As I understand it, the primary purpose of (public) libraries is to make information accessible to the public and, historically, to provide a place for the community to assemble and discuss ideas. That sounds a lot more like a school or university library these days. I raid the nonfiction section now and then, but I'm usually checking out fictional stories. And checking out books, I'm probably in the minority at my local library; the majority come for the computers alone. But that's just it: "making information accessible," in the form of books, isn't relevant to most of this library's patrons. Essentially, they just want (and use) a free internet cafe.

On top of the lack of interest in books, fiction and non-fiction, public libraries are funded by government. Their budgets are determined by what the government gives, which (correct me if I'm wrong) I believe is affected by how much "business" they do. They can also be subject to some of the government's bureaucratic limitations and unnecessary expenses (such as paying double for a computer due to City contracts).

You guys are all readers. You love books. I know librarians talk about this stuff all the time, but I'm interested in your thoughts.
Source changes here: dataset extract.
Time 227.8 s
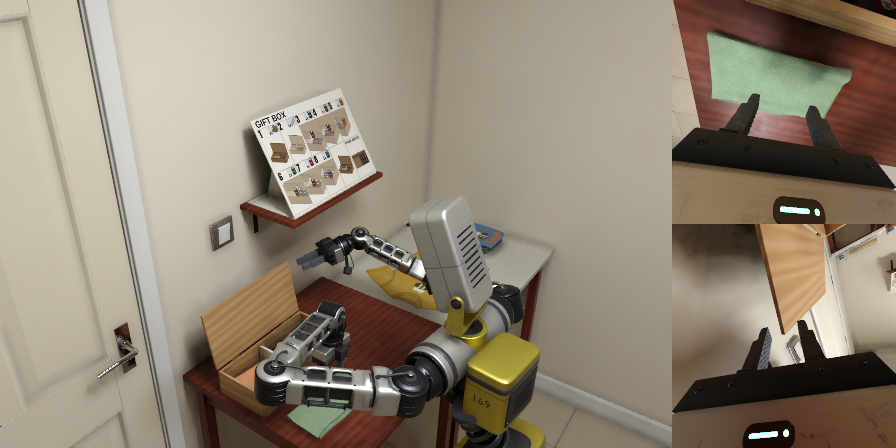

What are your ideas for making libraries relevant in communities that don't utilize them? Here are a few brain kick-starters:

  • How would you draw in non-readers and get them, not just excited about reading, but excited about reading for the rest of their lives?
  • Would you target families as a whole? Just parents? 
  • Ideas to make libraries more cost-effective or cost-efficient? What do you think of a possible public/private hybrid system for libraries?
  • I know no one likes to talk about libraries being anything but free, but your tax dollars already go to them, so what about instituting a subscription model? Would library services be more valued because you know exactly what you're paying for them?
  • What about more meeting spaces or driving more conversation about hot topics? Libraries were houses of debate and discussion back in the day. Do you think that would appeal to people now? Would more discourse lead to a more informed public?
  • Do libraries need to offer "information" in more tangible forms? More classes on practical skills perhaps?
  • Do the libraries just look old and need a fresh set of decor? Comfier seating? More seating? A full cafe like Barnes & Noble? Would that bring more people in or get them to stay longer?
  • Or a new set of rules, perhaps? Maybe people don't come because they want to chat, not whisper while glancing at the librarians in fear.
  • Is increasing readership a lost cause? Are people who prefer movies and video games and TV just never going to be interested in more than 30-minutes on the computer? And if that's the case, should libraries adapt to that type of consumer and change their premises and services accordingly?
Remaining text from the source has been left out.